Stanford Open Slate Program
– Programmable Open Mobile Internet
– 25 Stanford inter-disciplinay faculty + Cisco, Deutsche Telekom, DoCoMo, NEC, Xilinx
Virtual operating system is available: next step is virtual network!
– High speed / reliability / security : various demands
– packet level reconfiguration !?
そのほかいろいろ
– Packet based on-board interconnection
– MIMO, Multi mode radio とかは信号処理の量がヤバい
– Heterogeneous multiprocessing: Intel + FPGA (on FSB)
University Program:
– XUPV5-LX110T
– 周辺回路もりだくさん。PCIe もついてる。やべえ、楽しそう
– OpenSPARC evaluation kit も…
[ NoC session ]
#2
Coarse grain reconfigurable architecture + multistage interconnection
Good old MIN!
2-input 2-output だけど、大きいのは考えなかった?　→ そのうちねー
#3
many core なシステムへ向けたお話。
programmable router より NoC のほうがいいよ、みたいな。
なんか、両方ともわりと普通の話だったので、ちょっと残念。
[ Keynote #2, FPGAs at CERN ]
CERN では加速器のまわりの、大量の検出器からの信号を処理するのに FPGA を使っている。加速器なので、当然ヤバい粒子がいっぱい飛び出すわけで、radiation がすごいところは古いチップ (Virtex-II Pro とか) を使ってエラー率を下げるみたいな話しも。
[ Image & Video ]
How fast is an FPGA in image processing?
この間の RECONF で聴いたお話とだいたい同じ。ソフトウェアは Intel C++ 使って評価してるのかー。いいかも。
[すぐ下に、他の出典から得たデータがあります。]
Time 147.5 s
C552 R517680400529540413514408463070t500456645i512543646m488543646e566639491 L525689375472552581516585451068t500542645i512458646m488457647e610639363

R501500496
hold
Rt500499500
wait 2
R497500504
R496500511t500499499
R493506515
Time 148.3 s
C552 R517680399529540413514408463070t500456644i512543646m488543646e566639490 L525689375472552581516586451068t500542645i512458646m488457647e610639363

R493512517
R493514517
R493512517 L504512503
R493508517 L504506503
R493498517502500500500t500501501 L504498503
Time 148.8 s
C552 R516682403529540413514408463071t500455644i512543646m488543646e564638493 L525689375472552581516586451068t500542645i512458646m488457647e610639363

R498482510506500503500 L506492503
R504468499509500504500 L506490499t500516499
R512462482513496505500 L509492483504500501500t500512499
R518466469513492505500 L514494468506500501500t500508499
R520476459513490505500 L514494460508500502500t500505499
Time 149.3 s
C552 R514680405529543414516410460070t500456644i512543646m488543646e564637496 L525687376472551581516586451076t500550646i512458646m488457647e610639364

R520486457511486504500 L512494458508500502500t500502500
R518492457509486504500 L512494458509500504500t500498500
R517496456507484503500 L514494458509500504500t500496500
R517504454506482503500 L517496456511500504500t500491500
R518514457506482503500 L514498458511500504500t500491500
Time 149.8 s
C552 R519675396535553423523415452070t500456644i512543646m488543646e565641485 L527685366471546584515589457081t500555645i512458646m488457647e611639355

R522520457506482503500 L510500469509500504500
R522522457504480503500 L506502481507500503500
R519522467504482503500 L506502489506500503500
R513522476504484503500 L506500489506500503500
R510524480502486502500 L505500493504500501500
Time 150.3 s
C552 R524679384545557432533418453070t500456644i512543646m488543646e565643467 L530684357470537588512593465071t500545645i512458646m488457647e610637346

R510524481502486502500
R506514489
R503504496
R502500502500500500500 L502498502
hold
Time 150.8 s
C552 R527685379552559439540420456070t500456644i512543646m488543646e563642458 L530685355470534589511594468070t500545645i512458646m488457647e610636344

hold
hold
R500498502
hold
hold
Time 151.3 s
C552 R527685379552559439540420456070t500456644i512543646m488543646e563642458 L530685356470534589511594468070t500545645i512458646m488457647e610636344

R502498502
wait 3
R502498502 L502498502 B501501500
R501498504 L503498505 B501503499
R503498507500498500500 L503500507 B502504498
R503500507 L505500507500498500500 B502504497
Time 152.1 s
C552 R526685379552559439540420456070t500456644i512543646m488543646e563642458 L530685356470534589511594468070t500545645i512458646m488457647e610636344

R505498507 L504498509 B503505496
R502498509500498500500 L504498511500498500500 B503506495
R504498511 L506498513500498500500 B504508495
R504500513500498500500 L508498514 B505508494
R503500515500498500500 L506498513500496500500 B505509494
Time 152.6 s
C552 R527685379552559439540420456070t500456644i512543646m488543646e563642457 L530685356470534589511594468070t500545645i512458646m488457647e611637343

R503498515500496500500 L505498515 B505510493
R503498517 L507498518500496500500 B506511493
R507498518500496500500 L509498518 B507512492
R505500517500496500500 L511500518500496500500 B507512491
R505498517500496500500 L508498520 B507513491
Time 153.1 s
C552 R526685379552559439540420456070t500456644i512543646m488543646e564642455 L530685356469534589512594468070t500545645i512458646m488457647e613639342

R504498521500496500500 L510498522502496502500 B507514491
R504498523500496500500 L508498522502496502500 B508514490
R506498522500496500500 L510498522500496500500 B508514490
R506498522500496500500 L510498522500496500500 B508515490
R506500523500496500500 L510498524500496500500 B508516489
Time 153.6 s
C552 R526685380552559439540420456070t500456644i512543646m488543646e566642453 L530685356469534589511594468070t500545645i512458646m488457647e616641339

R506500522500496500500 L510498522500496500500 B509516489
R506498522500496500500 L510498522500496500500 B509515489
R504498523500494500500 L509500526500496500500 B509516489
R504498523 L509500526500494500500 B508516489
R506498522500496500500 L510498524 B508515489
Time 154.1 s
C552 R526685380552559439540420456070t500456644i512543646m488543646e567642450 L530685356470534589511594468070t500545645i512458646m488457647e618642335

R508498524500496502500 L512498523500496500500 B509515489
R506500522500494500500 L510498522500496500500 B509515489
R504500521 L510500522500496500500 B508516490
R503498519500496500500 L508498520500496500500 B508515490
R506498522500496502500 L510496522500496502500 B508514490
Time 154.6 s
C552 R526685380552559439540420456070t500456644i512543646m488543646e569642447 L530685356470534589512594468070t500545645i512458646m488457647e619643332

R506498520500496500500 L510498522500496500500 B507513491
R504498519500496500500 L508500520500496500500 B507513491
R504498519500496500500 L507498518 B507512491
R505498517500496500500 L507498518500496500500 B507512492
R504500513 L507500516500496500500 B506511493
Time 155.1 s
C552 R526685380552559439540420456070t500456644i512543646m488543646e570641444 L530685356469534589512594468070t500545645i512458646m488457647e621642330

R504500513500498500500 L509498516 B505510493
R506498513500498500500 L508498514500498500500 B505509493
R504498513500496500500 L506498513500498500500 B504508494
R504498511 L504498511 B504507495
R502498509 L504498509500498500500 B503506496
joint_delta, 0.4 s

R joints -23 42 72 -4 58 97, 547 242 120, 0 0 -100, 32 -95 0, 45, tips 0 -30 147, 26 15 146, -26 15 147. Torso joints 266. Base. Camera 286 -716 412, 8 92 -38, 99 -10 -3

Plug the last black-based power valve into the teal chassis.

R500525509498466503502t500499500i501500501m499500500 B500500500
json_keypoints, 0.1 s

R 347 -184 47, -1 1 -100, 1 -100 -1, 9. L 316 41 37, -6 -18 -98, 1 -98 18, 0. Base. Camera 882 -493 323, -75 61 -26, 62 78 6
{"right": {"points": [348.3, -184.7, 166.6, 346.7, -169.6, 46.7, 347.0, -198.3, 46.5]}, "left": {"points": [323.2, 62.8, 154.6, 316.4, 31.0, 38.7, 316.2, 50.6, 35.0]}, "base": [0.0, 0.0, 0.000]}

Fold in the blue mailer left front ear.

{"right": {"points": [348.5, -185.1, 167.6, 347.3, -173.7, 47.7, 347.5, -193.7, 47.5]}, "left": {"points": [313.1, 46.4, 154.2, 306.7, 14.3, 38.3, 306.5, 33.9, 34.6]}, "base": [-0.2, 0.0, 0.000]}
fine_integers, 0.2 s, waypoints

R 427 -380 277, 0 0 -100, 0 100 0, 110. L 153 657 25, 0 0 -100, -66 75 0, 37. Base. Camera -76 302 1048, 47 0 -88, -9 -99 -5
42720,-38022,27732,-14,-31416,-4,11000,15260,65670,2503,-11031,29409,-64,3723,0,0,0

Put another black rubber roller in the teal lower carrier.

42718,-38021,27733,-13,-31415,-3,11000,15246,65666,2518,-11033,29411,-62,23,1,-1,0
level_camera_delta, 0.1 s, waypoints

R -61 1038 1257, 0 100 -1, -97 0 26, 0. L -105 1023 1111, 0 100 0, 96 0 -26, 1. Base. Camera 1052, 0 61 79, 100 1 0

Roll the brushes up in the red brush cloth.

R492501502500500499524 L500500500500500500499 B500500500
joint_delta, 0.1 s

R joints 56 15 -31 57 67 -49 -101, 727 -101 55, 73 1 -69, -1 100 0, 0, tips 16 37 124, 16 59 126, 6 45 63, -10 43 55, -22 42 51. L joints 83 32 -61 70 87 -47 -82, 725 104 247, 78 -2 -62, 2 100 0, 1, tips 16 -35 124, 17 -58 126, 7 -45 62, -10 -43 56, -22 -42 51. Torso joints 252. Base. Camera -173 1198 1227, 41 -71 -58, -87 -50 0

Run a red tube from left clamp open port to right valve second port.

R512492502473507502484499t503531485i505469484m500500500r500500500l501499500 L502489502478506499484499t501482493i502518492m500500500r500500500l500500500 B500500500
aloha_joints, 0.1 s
SIMD はプログラミングが大変だといっていたが、使わなかったら speedup はどうなるか？ → 測定してない。プログラミングの得意な学生が実装しました。
DSP とか GPU を使わないのはなぜ? → intel のプロセッサはみんなが持っているから。
FPGA Hardware Acceleration for H.264 Motion Estimation
フレームを16×16 のブロックに区切って、SAD が最小になるところを見つけ、motion vector を求める。
256 subtraction+accumulation / SAD → 96giga / sec.
H.264 ではブロックのサイズをフレーム内の場所ごとに選べることと、複数のフレームを reference として選べる (鳥が羽ばたいたりとか、そういう periodic motion をうまく扱えるようになる。たいていの実装では 4 つの reference frame を使う) ことが違う。計算量は 4 倍ちょっと。
1.5 giga macro-reference block access / sec。メモリアクセスも最適化しないとやばい。
Real Time Image Super Resolution on an FPGA
Imperial College のひと。うおー超解像だ!
複数の低解像度のフレームから高解像度のフレームを合成する。
Frequency domain approach と spacial domain approach がある。やったのは後者 (だと思う)。
1. Motion Estimation
2. Image Reconstruction
3. Image Quality: Deblurring, Denoising
ハードウェア処理に適した SR アルゴリズムを開発した。2, 3 を実装している。
XC2V6000 で 1280×720, 61fps 出る。いまのところ、ふつうの HDTV にはこれで充分だし、FPGA のリソースを全部使い切っているわけでは全然ないので、もっと小さいのでも載りそう。一番必要な資源は multiplier. 固定小数点だが、浮動小数点による実装と比べて目に見える違いはない。